Недаром существует поговорка: «Лучше один раз увидеть, чем сто раз услышать». Так что мифотворец просто в очередной раз расхваливает дело, к которому он приложил руку, и повышает культурный статус своего мифа, сравнивая его с произведением искусства . При этом описание ощущений (и последствий) от созерцания картин Босха совершенно замечательное, выполненное скорее в манере Джона Донна и раннего Бродского, чем модернистов.

Перейдем к следующей строфе:

Я прошёл двенадцать поприщ - сбиты ноги о булыжник,
Я прополз двенадцать стадьев - ногти сорваны о камни, 
И двенадцать лун восходит - в ноздри тухлая отрыжка, 
И двенадцать солнц садится на дорогу в пене ржавой, 
И два раза по двенадцать изменялся номер века -
Говорю вам только правду, как ни горько, правду, братцы: 
Ничего там не осталось - ни следа, ни человека, 
Только камни, только небо, только память, только Спарта!

В первых двух строках герой ролевой лирики, стараясь убедить нас, что он достоин доверия, поскольку полученный опыт стоил ему многих усилий и был соединен с разнообразными лишениями, говорит о них в торжественном тоне античной поэмы, хотя временами это звучит, как пародия: он, например, «прополз двенадцать стадьев », а это в переводе на привычные нам единицы измерения составляет около 2 километров – зачем нужно было столь странным способом преодолевать такую дистанцию и как это послужило осведомленности «ролевого «я»» относительно Фермопил, он не объясняет.

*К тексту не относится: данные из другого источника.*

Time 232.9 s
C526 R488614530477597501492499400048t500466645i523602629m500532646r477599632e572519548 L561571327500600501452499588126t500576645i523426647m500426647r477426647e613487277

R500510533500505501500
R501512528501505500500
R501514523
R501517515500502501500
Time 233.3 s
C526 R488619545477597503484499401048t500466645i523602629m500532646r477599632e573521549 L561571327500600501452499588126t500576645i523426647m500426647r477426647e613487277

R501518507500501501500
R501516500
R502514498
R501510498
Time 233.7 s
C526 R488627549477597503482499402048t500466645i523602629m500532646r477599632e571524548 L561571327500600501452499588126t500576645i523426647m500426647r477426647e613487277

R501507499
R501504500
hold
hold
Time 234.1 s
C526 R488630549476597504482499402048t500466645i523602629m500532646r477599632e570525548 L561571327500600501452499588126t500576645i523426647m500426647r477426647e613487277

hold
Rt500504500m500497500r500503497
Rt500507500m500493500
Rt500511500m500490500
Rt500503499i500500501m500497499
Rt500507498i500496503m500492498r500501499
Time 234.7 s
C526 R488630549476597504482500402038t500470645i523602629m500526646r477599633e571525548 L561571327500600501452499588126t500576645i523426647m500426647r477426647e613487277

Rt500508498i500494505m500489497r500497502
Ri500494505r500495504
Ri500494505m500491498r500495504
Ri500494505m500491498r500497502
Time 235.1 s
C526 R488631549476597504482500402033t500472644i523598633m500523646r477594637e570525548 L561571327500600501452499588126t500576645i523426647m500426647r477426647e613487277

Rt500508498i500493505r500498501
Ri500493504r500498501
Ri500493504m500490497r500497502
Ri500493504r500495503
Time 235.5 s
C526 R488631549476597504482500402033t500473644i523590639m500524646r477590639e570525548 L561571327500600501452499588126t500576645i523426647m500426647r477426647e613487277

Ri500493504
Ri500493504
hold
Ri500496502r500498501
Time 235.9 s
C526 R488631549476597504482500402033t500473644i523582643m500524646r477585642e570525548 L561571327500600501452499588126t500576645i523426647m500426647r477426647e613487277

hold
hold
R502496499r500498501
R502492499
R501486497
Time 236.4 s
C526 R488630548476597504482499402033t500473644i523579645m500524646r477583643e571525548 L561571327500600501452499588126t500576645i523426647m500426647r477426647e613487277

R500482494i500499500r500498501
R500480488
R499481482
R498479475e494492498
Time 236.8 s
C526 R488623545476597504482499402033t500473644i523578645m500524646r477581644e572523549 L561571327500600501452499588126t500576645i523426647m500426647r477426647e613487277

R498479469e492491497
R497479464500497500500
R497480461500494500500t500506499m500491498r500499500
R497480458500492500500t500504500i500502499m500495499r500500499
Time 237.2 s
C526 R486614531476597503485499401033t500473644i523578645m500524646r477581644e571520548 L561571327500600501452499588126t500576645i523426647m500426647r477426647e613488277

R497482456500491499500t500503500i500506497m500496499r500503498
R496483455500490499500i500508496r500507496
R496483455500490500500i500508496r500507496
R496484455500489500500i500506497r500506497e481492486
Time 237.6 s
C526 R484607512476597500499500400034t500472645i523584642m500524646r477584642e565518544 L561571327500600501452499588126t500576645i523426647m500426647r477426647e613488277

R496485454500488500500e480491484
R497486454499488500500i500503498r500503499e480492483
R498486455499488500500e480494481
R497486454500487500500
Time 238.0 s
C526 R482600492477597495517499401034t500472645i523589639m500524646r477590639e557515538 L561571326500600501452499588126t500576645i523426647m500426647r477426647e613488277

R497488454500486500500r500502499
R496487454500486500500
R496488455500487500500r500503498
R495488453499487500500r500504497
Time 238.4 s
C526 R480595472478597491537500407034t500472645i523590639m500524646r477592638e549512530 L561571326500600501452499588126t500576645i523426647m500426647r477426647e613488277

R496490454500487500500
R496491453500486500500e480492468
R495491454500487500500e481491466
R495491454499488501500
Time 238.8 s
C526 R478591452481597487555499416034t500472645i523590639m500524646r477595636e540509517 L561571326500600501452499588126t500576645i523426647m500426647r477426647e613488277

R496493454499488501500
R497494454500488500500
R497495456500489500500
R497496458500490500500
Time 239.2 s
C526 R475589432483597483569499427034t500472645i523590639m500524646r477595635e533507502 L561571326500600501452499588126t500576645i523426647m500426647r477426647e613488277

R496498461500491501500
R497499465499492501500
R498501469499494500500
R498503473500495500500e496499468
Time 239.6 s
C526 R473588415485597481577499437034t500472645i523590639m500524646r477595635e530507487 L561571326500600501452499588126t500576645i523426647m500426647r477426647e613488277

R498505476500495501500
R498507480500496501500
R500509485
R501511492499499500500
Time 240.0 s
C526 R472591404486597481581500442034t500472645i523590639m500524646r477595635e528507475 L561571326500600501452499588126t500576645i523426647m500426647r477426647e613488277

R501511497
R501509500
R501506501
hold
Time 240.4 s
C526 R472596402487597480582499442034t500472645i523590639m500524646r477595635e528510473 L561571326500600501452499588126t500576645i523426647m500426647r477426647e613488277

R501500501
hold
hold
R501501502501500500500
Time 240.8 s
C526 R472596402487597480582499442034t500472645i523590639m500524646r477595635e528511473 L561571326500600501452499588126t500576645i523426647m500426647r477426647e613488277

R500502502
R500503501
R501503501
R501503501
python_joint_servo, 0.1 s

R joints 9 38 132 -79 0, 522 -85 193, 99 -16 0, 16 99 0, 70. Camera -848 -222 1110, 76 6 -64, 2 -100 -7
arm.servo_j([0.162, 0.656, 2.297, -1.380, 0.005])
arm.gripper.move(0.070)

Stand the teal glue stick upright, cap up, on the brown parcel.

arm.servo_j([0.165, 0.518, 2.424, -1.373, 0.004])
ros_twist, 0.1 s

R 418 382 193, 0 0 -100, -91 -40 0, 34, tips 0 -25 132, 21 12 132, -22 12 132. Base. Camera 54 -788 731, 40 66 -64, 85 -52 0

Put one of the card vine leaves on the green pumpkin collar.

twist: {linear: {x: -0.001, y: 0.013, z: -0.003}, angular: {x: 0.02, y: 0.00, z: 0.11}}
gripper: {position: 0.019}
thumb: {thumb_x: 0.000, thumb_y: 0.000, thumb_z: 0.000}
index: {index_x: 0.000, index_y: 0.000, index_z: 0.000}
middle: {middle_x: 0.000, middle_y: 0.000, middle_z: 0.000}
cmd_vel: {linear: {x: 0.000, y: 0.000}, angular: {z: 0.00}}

А далее такими же высокими словами герой сообщает нам срок своего пребывания в Греции: И двенадцать лун восходит - в ноздри тухлая отрыжка,/ И двенадцать солнц садится на дорогу в пене ржавой» - говоря проще, этот срок – без малого две недели.

А далее мы узнаем, что он вынес из своего пребывания там: из всей истории Греции за 24 века для него оказался важен только подвиг спартанцев у Фермопил, и все в Греции напоминает ему об одном этом деянии. Таким образом , за рефреном: «Я там был» стоит двухнедельная поездка героя в Грецию, вероятнее всего в качестве туриста.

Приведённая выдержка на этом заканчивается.